Ignoring The Tantrums
When you have seen it all once, you soon learn that reacting to tantrums often prolongs them, can cause further problems and can feed into the behaviour. It can also drain you as a parent which is precisely why I have learnt to just chill more. I can happily walk away and allow my child to get it out of their system, I know when to hug it out and I can predict exactly how long a certain tantrum is going to last because I have seen. It. All! Save yourself and your child the extra stress and just go with the tantrum flow.
Encouraging The Dirt
I was far too concerned about how Jake looked, about him keeping his lovely clothes clean etc. but now I embrace the dirt!

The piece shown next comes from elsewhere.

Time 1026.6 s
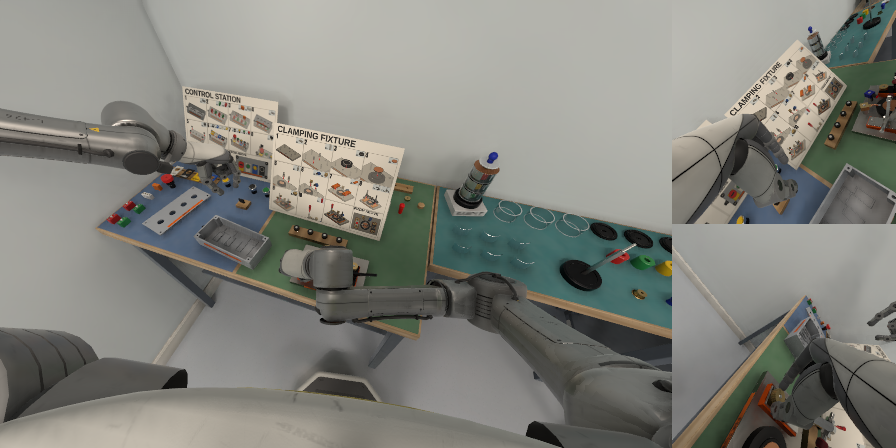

I take changes of clothes everywhere with me because I am far more relaxed about William getting mucky and if he’s getting dirt on him it just means he is having fun and he is being a typical toddler. Messy play is no longer cringed at and I’m sure it has helped him to develop and learn more quickly and it has certainly stopped me from being so worried and stressed. I’m not going to let a bit of extra washing get in the way of his fun.
There are probably a lot more areas that I have become far more relaxed with and little things I do differently now that I have a second child but these ones really stood out because I remember them so clearly from the first time around and it is very clear to me that I am an evolved parent and the changes are all good.
Have you made any changes with your second child compared to your first?